A análise das falas favorece a reflexão e estimula o debate sobre imagens e narrativa da cidade, com especial foco em direitos humanos e no debate do direito à cidade. Embora o projeto até aqui se restringiu a apenas quatro localidades na cidade, Manguinhos, Providência, Santa Marta e Vila Kennedy, nossa intenção é que possamos continuar essa conversa em outros lugares. Esperamos que seja o mais breve possível, mas entendemos que compartilhar o que já foi feito é igualmente importante. Estamos cientes que ainda há muito por fazer, tanto na reflexão como no trabalho, ambos diretamente relacionados. Um alimenta o outro. Essa pausa para avaliação é necessária ao trabalho de muitos envolvidos, tais como fotógrafos, coletivos de fotógrafos, comunicadores populares, midiativistas e jornalistas, que se fizeram presentes a cada edição dos nossos encontros.
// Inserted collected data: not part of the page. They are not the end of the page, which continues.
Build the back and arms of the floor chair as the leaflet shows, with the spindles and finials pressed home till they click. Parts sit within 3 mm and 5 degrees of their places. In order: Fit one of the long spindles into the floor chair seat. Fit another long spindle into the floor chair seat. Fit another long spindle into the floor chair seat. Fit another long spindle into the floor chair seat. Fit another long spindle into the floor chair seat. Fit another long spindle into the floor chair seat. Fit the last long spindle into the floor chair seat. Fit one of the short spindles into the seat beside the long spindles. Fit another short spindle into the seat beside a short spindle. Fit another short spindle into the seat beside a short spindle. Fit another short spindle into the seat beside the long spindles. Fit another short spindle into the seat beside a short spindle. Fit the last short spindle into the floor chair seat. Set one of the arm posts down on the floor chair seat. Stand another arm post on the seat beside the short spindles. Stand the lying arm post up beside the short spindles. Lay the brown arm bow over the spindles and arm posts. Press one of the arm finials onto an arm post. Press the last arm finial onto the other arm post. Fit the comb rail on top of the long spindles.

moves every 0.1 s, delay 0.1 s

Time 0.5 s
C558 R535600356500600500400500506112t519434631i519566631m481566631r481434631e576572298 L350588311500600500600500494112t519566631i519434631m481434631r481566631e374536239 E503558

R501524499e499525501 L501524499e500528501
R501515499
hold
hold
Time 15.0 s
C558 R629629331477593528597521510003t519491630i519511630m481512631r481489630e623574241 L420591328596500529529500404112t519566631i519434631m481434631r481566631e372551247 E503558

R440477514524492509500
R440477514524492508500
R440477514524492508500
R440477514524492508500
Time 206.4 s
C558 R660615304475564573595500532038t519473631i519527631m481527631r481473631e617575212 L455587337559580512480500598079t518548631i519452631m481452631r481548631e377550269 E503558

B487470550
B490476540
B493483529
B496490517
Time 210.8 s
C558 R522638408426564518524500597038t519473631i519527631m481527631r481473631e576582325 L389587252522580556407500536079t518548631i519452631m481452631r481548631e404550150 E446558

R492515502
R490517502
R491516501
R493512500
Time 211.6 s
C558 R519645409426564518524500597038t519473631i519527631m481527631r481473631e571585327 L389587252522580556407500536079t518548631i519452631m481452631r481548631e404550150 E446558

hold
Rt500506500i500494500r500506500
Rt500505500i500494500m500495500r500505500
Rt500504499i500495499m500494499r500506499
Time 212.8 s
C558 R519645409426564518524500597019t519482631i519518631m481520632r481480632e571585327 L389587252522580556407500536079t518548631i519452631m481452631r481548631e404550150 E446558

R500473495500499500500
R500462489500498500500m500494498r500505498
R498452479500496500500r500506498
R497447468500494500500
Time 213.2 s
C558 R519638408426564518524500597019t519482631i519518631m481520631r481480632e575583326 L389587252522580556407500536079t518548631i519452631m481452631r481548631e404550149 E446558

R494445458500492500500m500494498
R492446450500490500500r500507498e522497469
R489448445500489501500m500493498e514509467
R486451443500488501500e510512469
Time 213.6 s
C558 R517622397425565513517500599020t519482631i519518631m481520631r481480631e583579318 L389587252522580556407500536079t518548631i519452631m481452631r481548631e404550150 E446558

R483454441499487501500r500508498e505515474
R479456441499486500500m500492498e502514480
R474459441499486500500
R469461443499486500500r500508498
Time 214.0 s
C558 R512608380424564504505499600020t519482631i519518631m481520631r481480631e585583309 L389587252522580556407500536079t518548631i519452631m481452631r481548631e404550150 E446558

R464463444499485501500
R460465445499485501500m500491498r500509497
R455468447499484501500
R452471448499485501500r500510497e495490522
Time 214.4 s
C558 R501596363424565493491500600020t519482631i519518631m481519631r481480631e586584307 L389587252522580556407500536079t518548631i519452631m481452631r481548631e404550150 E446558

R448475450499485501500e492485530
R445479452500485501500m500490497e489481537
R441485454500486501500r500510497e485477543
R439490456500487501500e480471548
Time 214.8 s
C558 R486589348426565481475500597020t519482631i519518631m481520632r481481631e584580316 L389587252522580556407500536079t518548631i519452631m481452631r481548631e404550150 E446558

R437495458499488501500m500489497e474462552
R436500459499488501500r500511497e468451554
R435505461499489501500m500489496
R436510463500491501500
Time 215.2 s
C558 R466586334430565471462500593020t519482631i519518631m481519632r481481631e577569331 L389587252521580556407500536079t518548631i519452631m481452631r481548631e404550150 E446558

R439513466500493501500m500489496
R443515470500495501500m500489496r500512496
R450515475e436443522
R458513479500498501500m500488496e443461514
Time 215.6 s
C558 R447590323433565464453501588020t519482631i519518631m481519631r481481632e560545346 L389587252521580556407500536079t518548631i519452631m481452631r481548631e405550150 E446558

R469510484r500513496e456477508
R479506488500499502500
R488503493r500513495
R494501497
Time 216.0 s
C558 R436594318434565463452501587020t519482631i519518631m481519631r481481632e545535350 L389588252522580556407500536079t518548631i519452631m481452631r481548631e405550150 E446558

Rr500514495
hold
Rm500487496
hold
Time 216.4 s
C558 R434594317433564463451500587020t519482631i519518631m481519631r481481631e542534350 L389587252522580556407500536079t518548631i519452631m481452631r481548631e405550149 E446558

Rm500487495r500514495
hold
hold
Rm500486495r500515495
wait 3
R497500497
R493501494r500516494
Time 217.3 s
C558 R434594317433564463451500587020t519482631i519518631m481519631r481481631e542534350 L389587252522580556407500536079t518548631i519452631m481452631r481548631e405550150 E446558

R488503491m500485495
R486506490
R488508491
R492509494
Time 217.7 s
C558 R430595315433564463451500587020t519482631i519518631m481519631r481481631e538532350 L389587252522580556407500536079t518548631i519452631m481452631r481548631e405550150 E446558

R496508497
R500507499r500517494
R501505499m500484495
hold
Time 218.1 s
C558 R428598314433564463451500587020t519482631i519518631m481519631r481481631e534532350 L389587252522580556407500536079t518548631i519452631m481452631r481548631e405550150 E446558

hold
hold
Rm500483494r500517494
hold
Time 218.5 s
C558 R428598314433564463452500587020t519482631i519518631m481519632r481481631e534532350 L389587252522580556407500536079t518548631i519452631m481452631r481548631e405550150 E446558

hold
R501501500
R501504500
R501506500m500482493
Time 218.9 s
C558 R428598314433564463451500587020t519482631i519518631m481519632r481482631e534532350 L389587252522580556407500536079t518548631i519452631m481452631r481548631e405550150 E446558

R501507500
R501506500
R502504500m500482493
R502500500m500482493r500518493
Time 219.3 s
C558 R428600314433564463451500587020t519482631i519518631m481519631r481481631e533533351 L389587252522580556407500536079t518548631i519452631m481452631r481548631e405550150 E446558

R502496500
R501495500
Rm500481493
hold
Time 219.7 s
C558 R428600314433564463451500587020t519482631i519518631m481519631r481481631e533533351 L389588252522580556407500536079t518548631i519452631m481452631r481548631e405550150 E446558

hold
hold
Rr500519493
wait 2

Para concluir, gostaríamos de dividir nossa experiência com esses encontros e espaços de diálogo. Compartilhar como foi a dinâmica e suas diferenças em cada lugar, as observações, dúvidas e também algumas de nossas breves conclusões. Tudo isso se remete ao que entendemos como o nosso papel enquanto defensores da fotografia popular como uma forma de pensar e mediar a cidade através da fotografia. Que cidade queremos, que cidade queremos contar?
Favela em Foco
O Favela em Foco é um coletivo multimídia, fundado por fotógrafos oriundos de espaços populares, com atuação em favelas cariocas. O coletivo documenta questões relacionadas a esses espaços, com o objetivo fundamental de descolonizar o olhar estereotipado e marginalizado sobre as favelas, reproduzido pela mídia hegemônica. Temas variam desde o cotidiano e a cultura popular a situações de descaso do poder público, como a falta de infra-estrutura, remoções e segurança pública. A divulgação desse material acontece em plataformas multimídia ou com projeções e ações culturais de intervenção urbana.
O Favela em Foco dialoga com as pessoas de espaços populares, em todo o processo de documentação, ao valorizar estes espaços e suas histórias, o que resulta em uma melhora da auto-estima individual e coletiva. Através dessas narrativas, espera-se humanizar o olhar sobre as favelas e espaços populares da cidade do Rio de Janeiro entre aqueles que não conhecem esses espaços ou têm uma visão restrita dessa realidade.